As concerns universal measures, I completely agree with Professor Irja Lutsar in that general remote learning shouldn't even be considered today. It has repeatedly been suggested in scientific papers and international organizations find that putting kids on remote learning should be a last-ditch measure.
The Ministry of Education and Research has spent millions on rapid tests for schools. What should be done with them?
That is a difficult question. I could not explain why they are needed because, as I've suggested, there is no good reason to go looking for the virus in society. For example, if my kid tests positive for Covid, how should that affect my decision? Will I do anything differently? A sick child will still stay home and a healthy one should go to school.
Does it affect treatment when a kid tests positive for Covid? You still buy over-the-counter drugs to alleviate fever, cough and other cold symptoms. Nor are there any prescription medicines that work specifically for Covid. Home treatment also does not depend on the test result, neither for children nor adults. We also do not recover any faster if we know we have the coronavirus. It boils down to curiosity in the end.
Local governments approached remote learning in different ways. For example, Tallinn was quite eager to introduce remote learning. I believe that as the virus makes its way back to schools and illness goes up among children, we will once again see vocal parents, principals and local politicians for whom the only solution is sending the kids home.

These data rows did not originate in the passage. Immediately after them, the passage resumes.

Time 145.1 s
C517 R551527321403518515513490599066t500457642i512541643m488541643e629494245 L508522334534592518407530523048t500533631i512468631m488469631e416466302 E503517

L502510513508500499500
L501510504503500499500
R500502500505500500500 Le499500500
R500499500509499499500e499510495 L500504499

Let us also recall the situation before the pandemic. Viral infections have been with us always, and it has happened before that many teachers and students are ill at the same time. It will also happen in the future. I believe it is a familiar situation for schools. And they will find solutions in different situations. I see no need for local or central government intervention in terms of remote learning. All such situations can be solved on the level of the school or even class.
Considering recommendations in scientific literature and from international organizations on closing schools and distance learning, I cannot imagine how we could justify something like that today.

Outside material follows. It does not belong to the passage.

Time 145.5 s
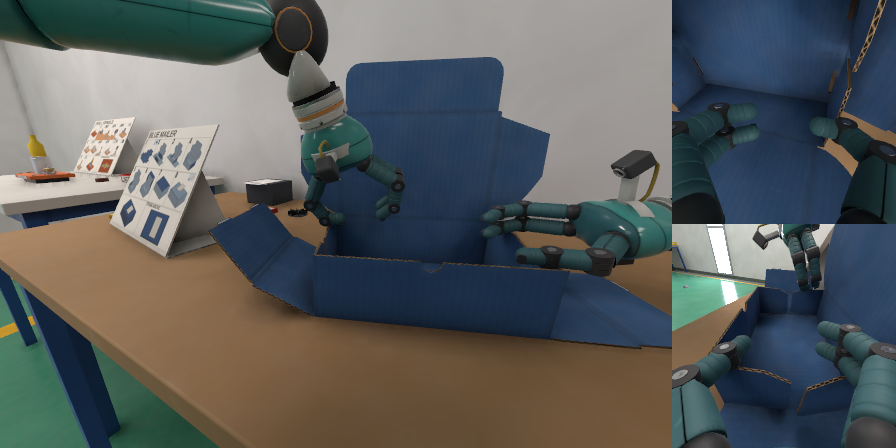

I remain less optimistic. I have seen official risk scenarios that suggest we might have 450-600 people hospitalized with Covid by the time of the first school break in October. Pressure from hospitals and a part of the population will mount and there will be demands for rapid solutions. Back to what we have been told for the last three years.
It will come down to what is legal and possible. The Health Board has not clearly stated whether COVID-19 continues to be an acutely dangerous novel infectious disease. The board has remained somewhat vague in its comments.
This will determine whether any restrictions can be laid down. Professor Lutsar has suggested we have not closed schools because of the flu, adenovirus or other viruses. And we hopefully won't in the future, more so as the law does nor provide for such action.
It is very important we understand this new situation. I would also recall what happened earlier in the year. The Omicron wave brought mass infection, and it happened in spite of all the restrictions that had been laid down to prevent or mitigate it. This clearly showed that restrictions cannot effectively fight the spread of the virus.
Preventing or alleviating illness that follows infection is possible to some extent. But the solutions required are quite different. We must concentrate on vaccinating risk groups to prevent death and severe illness.
Closing schools or ordering universal social restrictions are not quantifiable solutions on this road.